The Defendants are ORDERED to timely file an appropriate responsive pleading to the Complaint and shall not waive filing a reply pursuant to 42 U.S.C. Section 1997e(g).
IT IS FURTHER ORDERED that if judgment is rendered against Plaintiff, and the judgment includes the payment of costs under Section 1915, Plaintiff will be required to pay the full amount of the costs, regardless of whether his application to proceed in forma pauperis is granted. See 28 U.S.C. § 1915(f)(2)(A).

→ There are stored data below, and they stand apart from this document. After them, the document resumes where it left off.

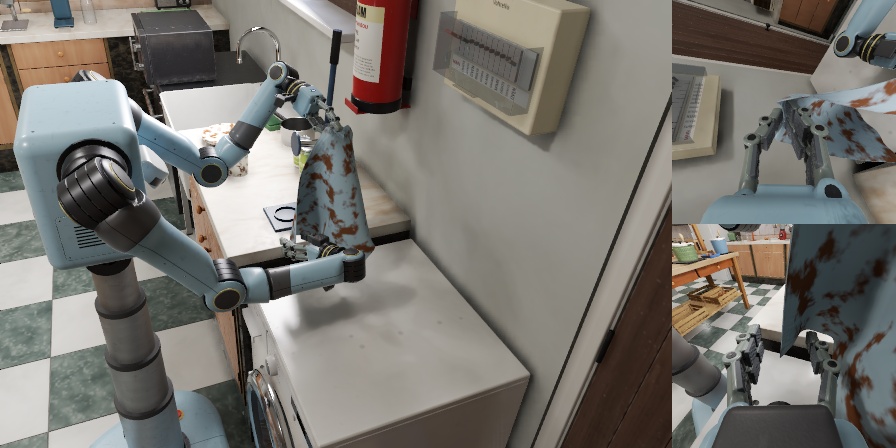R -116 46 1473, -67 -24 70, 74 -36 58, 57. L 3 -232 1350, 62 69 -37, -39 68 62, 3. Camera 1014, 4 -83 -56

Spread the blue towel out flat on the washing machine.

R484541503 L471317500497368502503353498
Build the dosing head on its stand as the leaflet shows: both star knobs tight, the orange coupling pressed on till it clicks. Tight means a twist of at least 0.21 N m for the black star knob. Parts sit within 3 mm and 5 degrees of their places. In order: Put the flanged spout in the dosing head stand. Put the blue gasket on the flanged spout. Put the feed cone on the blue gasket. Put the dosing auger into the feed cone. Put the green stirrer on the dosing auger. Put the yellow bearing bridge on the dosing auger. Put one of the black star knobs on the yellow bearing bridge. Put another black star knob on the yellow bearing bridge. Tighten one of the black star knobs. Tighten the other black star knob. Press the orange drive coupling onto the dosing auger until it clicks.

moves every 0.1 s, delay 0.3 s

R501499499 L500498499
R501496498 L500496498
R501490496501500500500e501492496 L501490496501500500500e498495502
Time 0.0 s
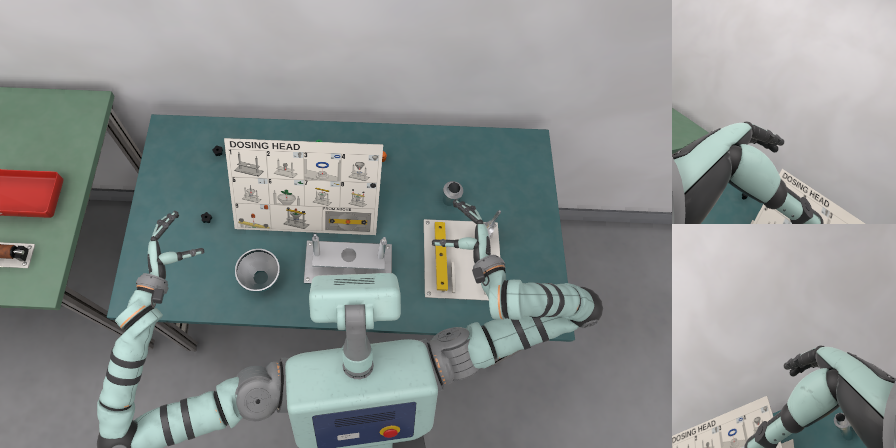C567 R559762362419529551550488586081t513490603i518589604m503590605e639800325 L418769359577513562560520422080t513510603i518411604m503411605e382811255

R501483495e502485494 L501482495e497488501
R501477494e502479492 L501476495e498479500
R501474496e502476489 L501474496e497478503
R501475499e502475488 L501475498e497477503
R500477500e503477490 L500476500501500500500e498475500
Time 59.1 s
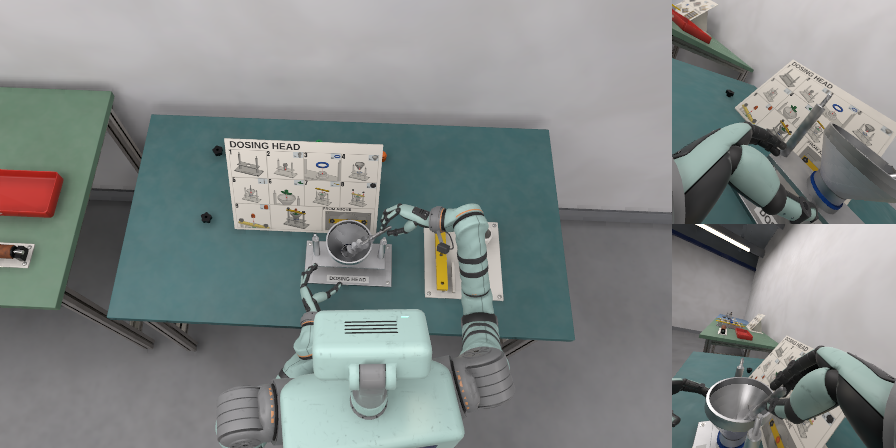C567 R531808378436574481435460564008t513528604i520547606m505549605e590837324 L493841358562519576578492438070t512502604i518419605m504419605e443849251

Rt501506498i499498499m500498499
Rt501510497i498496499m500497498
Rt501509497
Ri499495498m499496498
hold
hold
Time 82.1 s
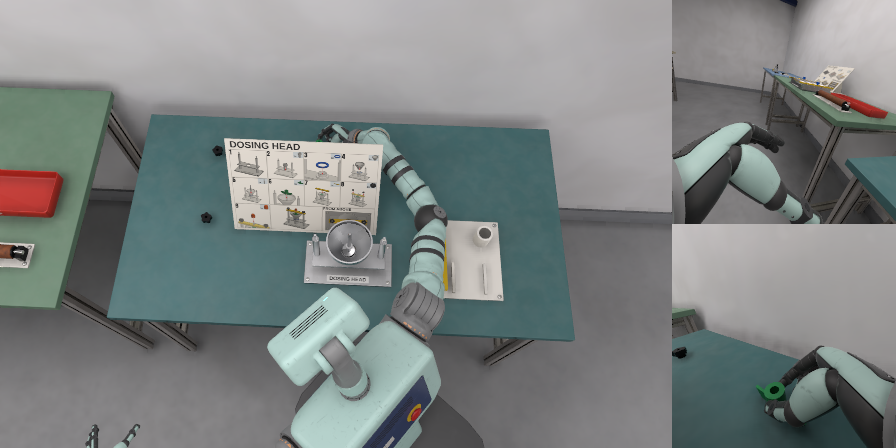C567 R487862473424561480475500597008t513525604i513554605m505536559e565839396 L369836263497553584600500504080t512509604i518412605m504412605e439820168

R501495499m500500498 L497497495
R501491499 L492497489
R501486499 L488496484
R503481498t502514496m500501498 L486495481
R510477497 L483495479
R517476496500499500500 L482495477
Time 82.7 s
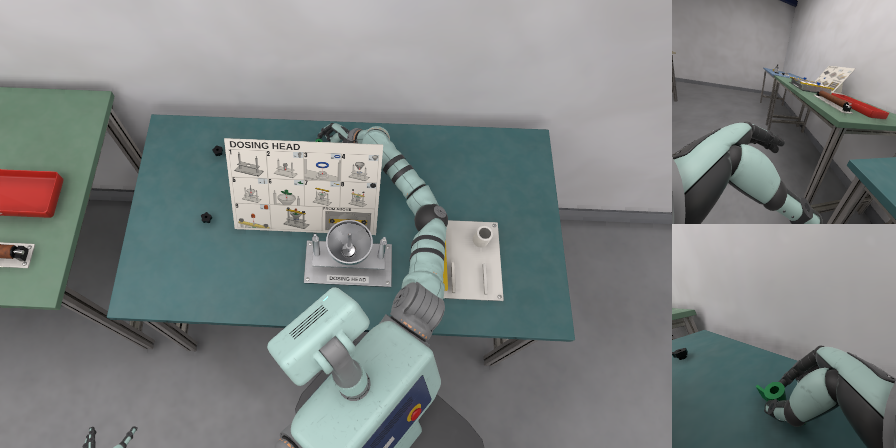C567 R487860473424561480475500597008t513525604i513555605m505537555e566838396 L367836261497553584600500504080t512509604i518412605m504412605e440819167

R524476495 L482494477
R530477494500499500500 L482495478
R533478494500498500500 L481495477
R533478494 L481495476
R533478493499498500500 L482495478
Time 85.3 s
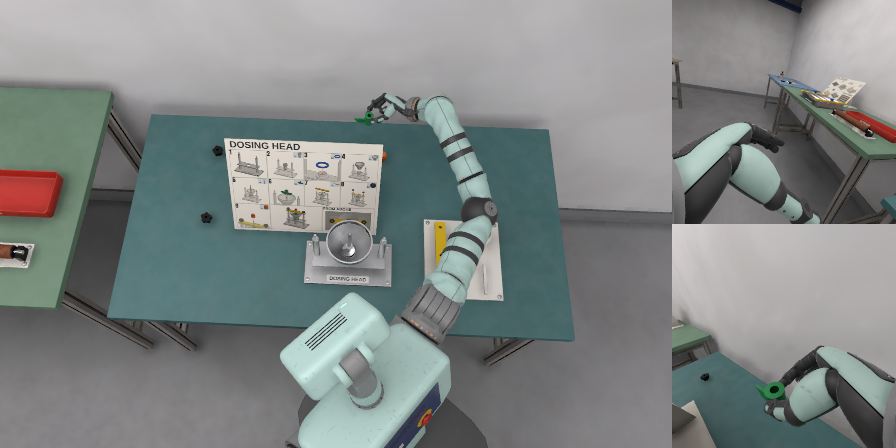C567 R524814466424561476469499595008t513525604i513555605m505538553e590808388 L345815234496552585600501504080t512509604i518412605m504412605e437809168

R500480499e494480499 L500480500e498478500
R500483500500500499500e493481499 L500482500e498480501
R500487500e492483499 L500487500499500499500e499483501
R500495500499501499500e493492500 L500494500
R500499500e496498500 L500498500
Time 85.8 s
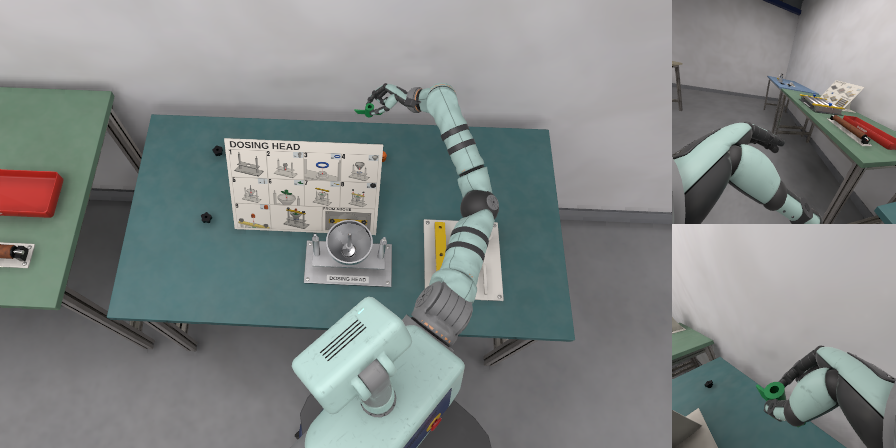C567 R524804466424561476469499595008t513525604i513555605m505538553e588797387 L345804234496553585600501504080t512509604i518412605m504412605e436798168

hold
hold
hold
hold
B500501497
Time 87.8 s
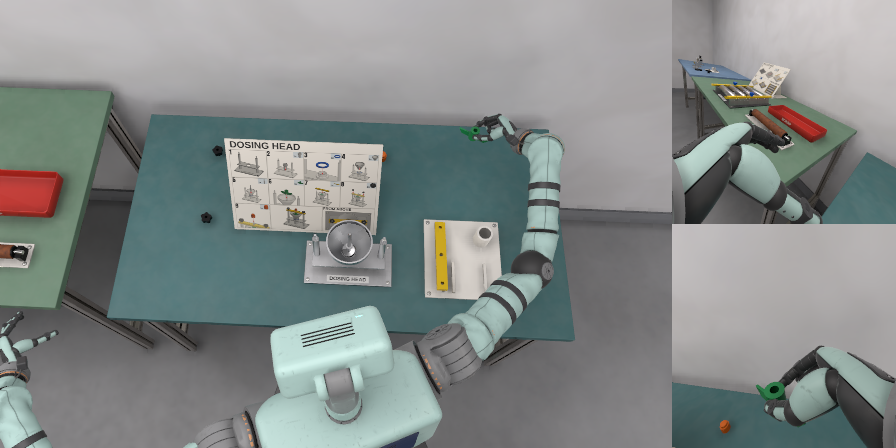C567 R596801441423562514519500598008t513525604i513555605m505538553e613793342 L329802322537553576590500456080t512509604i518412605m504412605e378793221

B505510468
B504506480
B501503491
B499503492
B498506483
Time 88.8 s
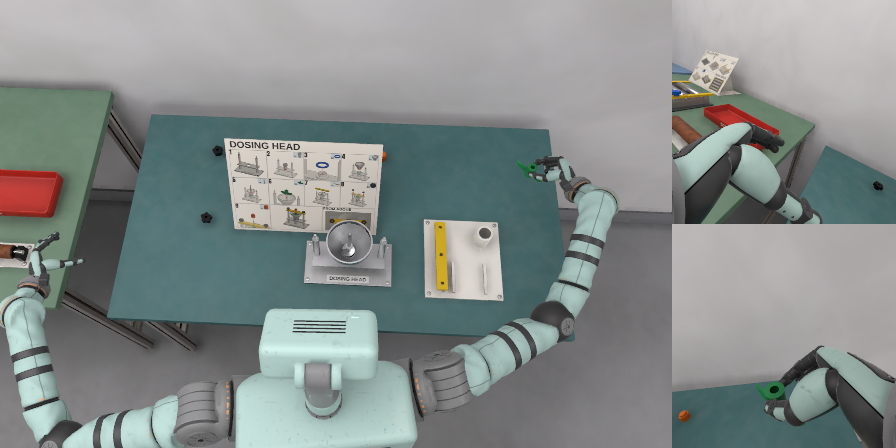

Finally, Plaintiff is ADVISED that he is under a continuing obligation to keep the Clerk of Court and each opposing party informed of any change in his address; the Court will not independently investigate his whereabouts. This shall be done in writing and not later than 7 days after a transfer or other change in address occurs. Failure to comply with this order will cause a delay in the transmission of court documents and may result in dismissal of this action for want of prosecution. See Fed. R. Civ. P. 41(b).
IT IS SO ORDERED.
DATED: 5/8/2019
/s/ Staci M . Yandle
United States District Judge
Notice
The Court will take the necessary steps to notify the appropriate defendants of your lawsuit and serve them with a copy of your complaint. After service has been achieved, the defendants will enter their appearance and file an Answer to your Complaint. It will likely take at least 60 days from the date of this Order to receive the defendants' Answer, but it is entirely possible that it will take 90 days or more. When all the defendants have filed Answers, the Court will enter a Scheduling Order containing important information on deadlines, discovery, and procedures. Plaintiff is advised to wait until counsel has appeared for the defendants before filing any motions, to give the defendants notice and an opportunity to respond to those motions. Motions filed before defendants' counsel has filed an appearance will generally be denied as premature. Plaintiff need not submit any evidence to the Court at this time, unless specifically directed to do so.